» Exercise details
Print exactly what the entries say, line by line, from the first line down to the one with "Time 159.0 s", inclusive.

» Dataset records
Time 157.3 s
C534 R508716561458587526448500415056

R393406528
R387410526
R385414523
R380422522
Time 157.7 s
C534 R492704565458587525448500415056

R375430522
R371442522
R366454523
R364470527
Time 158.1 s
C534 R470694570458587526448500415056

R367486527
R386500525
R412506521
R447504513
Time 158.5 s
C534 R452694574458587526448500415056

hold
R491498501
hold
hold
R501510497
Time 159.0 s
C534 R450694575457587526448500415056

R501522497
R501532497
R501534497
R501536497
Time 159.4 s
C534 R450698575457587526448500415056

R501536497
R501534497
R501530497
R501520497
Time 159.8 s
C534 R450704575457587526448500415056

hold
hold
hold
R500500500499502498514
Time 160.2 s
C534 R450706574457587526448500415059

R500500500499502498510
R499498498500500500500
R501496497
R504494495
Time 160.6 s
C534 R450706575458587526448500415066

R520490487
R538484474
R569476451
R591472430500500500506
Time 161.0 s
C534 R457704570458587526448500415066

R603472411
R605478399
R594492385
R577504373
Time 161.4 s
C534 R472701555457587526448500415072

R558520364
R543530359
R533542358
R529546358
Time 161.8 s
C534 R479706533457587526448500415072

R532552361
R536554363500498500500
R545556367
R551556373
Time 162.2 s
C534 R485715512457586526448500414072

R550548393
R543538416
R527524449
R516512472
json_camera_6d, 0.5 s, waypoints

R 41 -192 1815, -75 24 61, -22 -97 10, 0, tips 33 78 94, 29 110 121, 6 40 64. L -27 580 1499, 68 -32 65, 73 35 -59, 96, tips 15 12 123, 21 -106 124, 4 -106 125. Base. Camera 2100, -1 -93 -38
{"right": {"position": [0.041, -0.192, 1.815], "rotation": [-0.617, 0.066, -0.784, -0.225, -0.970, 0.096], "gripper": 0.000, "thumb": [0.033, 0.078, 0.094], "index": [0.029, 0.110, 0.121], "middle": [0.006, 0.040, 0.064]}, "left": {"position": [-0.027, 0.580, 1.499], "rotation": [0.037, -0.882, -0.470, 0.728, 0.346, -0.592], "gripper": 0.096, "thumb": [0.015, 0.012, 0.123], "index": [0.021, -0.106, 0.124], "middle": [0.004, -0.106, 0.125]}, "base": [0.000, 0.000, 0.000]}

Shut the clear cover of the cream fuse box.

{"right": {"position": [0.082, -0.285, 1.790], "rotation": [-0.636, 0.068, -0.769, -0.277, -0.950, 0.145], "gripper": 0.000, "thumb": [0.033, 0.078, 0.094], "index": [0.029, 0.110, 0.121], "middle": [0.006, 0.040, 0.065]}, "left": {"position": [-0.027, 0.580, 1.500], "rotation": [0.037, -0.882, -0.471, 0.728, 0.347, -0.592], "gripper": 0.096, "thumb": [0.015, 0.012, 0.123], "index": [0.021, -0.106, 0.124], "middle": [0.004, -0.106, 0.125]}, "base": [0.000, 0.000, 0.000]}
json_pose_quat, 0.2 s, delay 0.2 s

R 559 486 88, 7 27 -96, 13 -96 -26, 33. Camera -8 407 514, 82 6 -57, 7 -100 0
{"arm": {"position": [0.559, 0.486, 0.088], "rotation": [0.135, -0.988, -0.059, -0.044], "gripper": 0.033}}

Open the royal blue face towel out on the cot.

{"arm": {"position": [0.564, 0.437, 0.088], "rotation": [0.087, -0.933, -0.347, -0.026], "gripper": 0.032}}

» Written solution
Time 157.3 s
C534 R508716561458587526448500415056

R393406528
R387410526
R385414523
R380422522
Time 157.7 s
C534 R492704565458587525448500415056

R375430522
R371442522
R366454523
R364470527
Time 158.1 s
C534 R470694570458587526448500415056

R367486527
R386500525
R412506521
R447504513
Time 158.5 s
C534 R452694574458587526448500415056

hold
R491498501
hold
hold
R501510497
Time 159.0 s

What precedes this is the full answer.